Welche Arbeit hat dich denn am meisten überrascht?
Ich glaube, das war die von Peter Clough. Er war einer der letzten Künstler, die ich für die Ausstellung angefragt hatte. Das war wirklich auf den letzten Drücker, weil ich eine Arbeit von ihm gesehen hatte—einen Fels mit Augen—und ich wollte diese Arbeit für die Ausstellung. Er meinte dann, dass wir diese aus diversen Gründen nicht für die Ausstellung haben könnten, er aber extra etwas Besonderes machen würde. Er bat uns dann, für ihn einen bestimmten Platz an der Wand freizuhalten. Ich war schon etwas nervös, weil seine Werke viele verschiedene Formen annehmen—meistens jedoch Video. Es hätte also alles Mögliche sein können und da war diese riesige Lücke an der Wand. Alles andere hing schon und wir wussten nicht, was uns erwarten würde. Er ist dann Freitagmorgen hier reinspaziert und hat es an die Wand gepackt. Es war großartig!
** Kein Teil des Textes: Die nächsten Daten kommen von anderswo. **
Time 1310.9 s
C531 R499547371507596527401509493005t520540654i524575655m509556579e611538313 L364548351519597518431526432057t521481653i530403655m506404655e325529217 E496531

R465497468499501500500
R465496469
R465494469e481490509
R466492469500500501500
Hast du persönlich ein Referenzbild für Liebe?
So viele. Das kuratorische Statement enthält diese Zeile aus „Designs of Love" von Stevie Nicks. Das ist eine Zeile, über die ich viel nachdenke. Das erste Mal, als ich sie hörte, war ich gerade alleine in Brüssel—ich reise gerne alleine, weil einen das melancholisch macht, man macht sich Notizen und ist generell sehr romantisch. Ich muss mir den Song ohne Witz 3.000 Mal angehört haben.

Immer wenn ich über die Künstler der Ausstellung und an Liebe denke, vor allem an Jason Lazarus' Projekt Too Hard to Keep, denke ich zuerst an Verlust.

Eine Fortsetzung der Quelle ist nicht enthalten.